You can download a form here to fill in and make a New York Last Will and Testament PDF:
New York Last Will and Testament PDF
Read the Instructions and Warnings Carefully!
The person making the will has to say to the witnesses: “This is my Will.”
The person making the will must sign in the presence of the witnesses – the witnesses must see him/her sign.
Witnesses must sign in the appropriate spaces.
Even if you think you are using this New York Last Will and Testament PDF the right way, it still may not work and it’s not guaranteed to work. Best hire a New York estate attorney and get it done the right way.
This is a form for the simplest NY Will possible. Only use this New York Last Will and Testament PDF in very small and very simple estates and when you are absolutely sure that the Will is not going to be contested.
This PDF only works to give your entire estate to one person. If you’re going to modify this form to do something else, it may not work the way you expect it to.
You are taking a risk – without the advice of an estate attorney, the Will may not work the way you expect and may not stand up to a Will challenge if one is ever brought.
You can only use this sample will form for yourself. Using it for someone else constitutes unauthorized practice of law and is illegal and can subject a person to criminal penalties.
We realize that you are looking for a free New York will, but using one without an attorney is not a good idea. It is our belief that you need a lawyer to make a will.
Any changes you make to the will after it gets signed in front of witnesses will not be valid – you’ll need to make a new Will.
No support is provided for this form. Use it at your own risk.
This downloadable form covers the bare minimum — identification, a single bequest, signatures, and witness attestation. A real estate plan that any attorney would actually prepare for you covers substantially more ground. The standard package generally includes the following sections:
The form wills we see come up in probate disputes share a few recurring problems.
Failed witness attestation. The witnesses signed in different places, did not actually observe the testator sign, were not present when the testator declared the document to be a will, or signed on different days more than 30 days apart. EPTL § 3-2.1 requires specific formalities and even small deviations can support a contest.
Beneficiary as witness. A beneficiary who serves as a witness to the will faces having their gift voided or reduced under EPTL § 3-3.2. Form users sometimes select witnesses without understanding this rule.
Ambiguous identification. Beneficiaries are identified by first name only, or by a nickname, or by a vague description like "my favorite niece." When the will gets read after death, the reader cannot tell who was meant. Ambiguity proceedings follow.
Outdated relationships. The form was filled out years ago naming a spouse who is now an ex-spouse, a parent who has since died, or a beneficiary the testator no longer wants to receive anything. Wills should be reviewed periodically.
Property the testator does not own at death.
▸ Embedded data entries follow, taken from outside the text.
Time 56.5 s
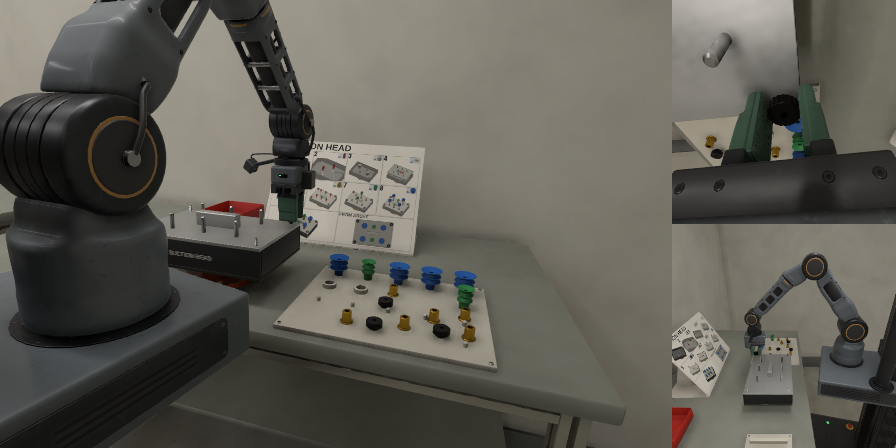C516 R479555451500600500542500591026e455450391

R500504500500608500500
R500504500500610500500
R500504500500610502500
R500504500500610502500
A specific bequest of property the testator later sold or transferred fails under the doctrine of ademption. Form users sometimes describe assets in ways that no longer match what they own.
Failure to coordinate with non-probate assets. The will does not control retirement accounts, life insurance, joint accounts, or trust assets. A form will that purports to leave the IRA to one person while the beneficiary designation says someone else does not change the beneficiary designation. The beneficiary designation wins.
Tax exposure not addressed. For an estate over the New York exclusion (or for clients with substantial life insurance, retirement assets, and other resources), the absence of tax planning in the will can produce a large and unnecessary tax bill.
A form like the one on this page can produce a valid will in the narrowest case: an unmarried individual with no children, a modest estate, one primary beneficiary, no anticipated dispute, and willingness to redo the will whenever life changes. For that narrow case, the form may work.
For almost anyone else, the form is not enough. Married individuals, parents, business owners, real estate owners, anyone with substantial retirement assets, anyone with a beneficiary who has special needs, anyone with a blended family, anyone with a federal or state estate tax exposure, anyone who anticipates a contest from any family member — all of these clients need a real will drafted by an attorney who understands the situation.
An additional issue with downloadable forms is storage. The original signed document is what gets probated. A copy is not enough unless the original is lost and the proponent can prove the contents of the lost will, which is harder than it sounds. Form users frequently sign the document, file it in a drawer, and forget about it. When the testator dies, the family cannot find the will. Searches turn up nothing. The estate proceeds as if there were no will, with intestate distribution.
If you do use the form, take steps to ensure the original is preserved and findable. Tell at least one trusted family member where it is. Consider depositing the original with the Surrogate's Court for safekeeping during your lifetime. Do not rely on a digital copy — the Surrogate's Court will need the original signed paper.
Wills should be updated after significant life events. Marriage, divorce, birth or adoption of a child, death of a beneficiary, death of a named executor, move to a different state, major change in assets, change in tax law — any of these can mean that your current will no longer reflects your wishes. The right way to update a will is to execute a new one. Codicils (separate documents amending the existing will) are also legally effective but increase the risk of inconsistency between the documents.